FORT WASHINGTON, Md. — Residents who live along Md. Route 210, Indian Head Highway, are being told that safety improvements are coming, to reduce the high number of collisions and fatalities along the speed-plagued, crash-prone roadway.
According to Maryland State Highway figures, there were 1,466 crashes, six of them fatal, along the 21-mile long highway in the first eight months of this year.
“In the upcoming months … we’re going to continue to focus on traffic safety enforcement: speeding, distracted driving, Move Over Law, other simple things, seat belt enforcement to try to get the collisions down,” said Captain Dan Pickett, commander of the Maryland State Police Washington Metro Troop. The Washington Metro Troop includes the Rockville, College Park and Forestville barracks.

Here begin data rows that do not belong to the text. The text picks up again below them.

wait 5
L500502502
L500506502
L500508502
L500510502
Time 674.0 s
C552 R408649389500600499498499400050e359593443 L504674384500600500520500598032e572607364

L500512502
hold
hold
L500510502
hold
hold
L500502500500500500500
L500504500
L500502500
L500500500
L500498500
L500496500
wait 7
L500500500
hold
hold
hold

Several factors are blamed for the high number of crashes, especially the high-speed highway’s numerous intersections where many of the crashes occur.

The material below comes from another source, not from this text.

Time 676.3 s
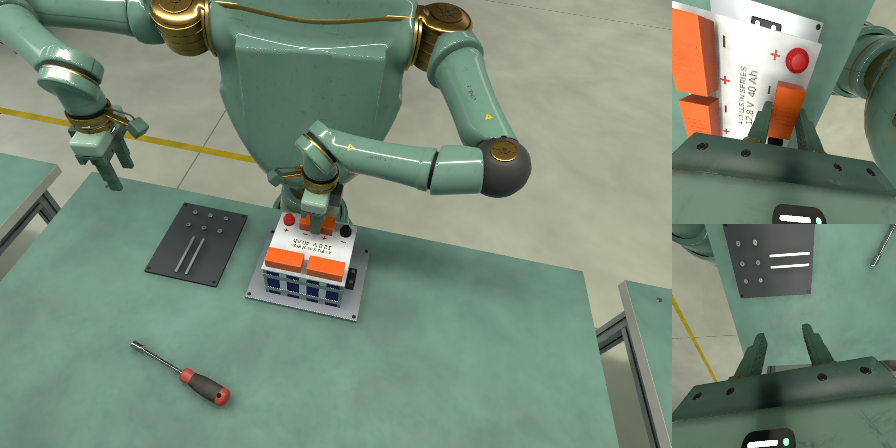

“Thirty-nine percent of all the crashes were really around the intersections,” said Gregory Slater, administrator of MDOT’s State Highway Administration.
John Townsend, AAA Mid-Atlantic’s manager of public affairs, says that the opening of MGM National Harbor has increased traffic on Indian Head Highway and made the road “a speedway” for motorists and motorcyclists.
“We know, ultimately, that we’re going to need more grade-separated interchanges, meaning overpasses and limited access into and off of that interchange,” said Pete Rahn, Maryland secretary of transportation.
Rahn is recommending that Prince George’s County use tax dollars generated from the MGM National Harbor Casino to speed up construction of Route 210 interchanges.
The highway has been under increased enforcement since September by State Police and Prince George’s County police. Has it helped?
“Absolutely, I see drivers and I get reports of people seeing that traffic has slowed down considerably during this extra enforcement time,” said Ron Weiss, board member of the Indian Head Highway Area Action Council.
Major James Keleti with Prince George’s County police said that through a partnership with Maryland State Police, officials have issues 3,400 citations on Indian Head Highway.
Forty-one percent of the crashes this year on Indian Head Highway occurred at night, 10 percent higher than the statewide average for nighttime crashes, according to the State Highway Administration.
“This upcoming week, we’re going to go down 210 and we’re going to find out which lights are not working,” said Pickett.
Rahn also agreed that lighting has to be addressed. He says the state highway safety director and traffic engineer will review all the lighting on the highway to identify areas that needed to be brightened.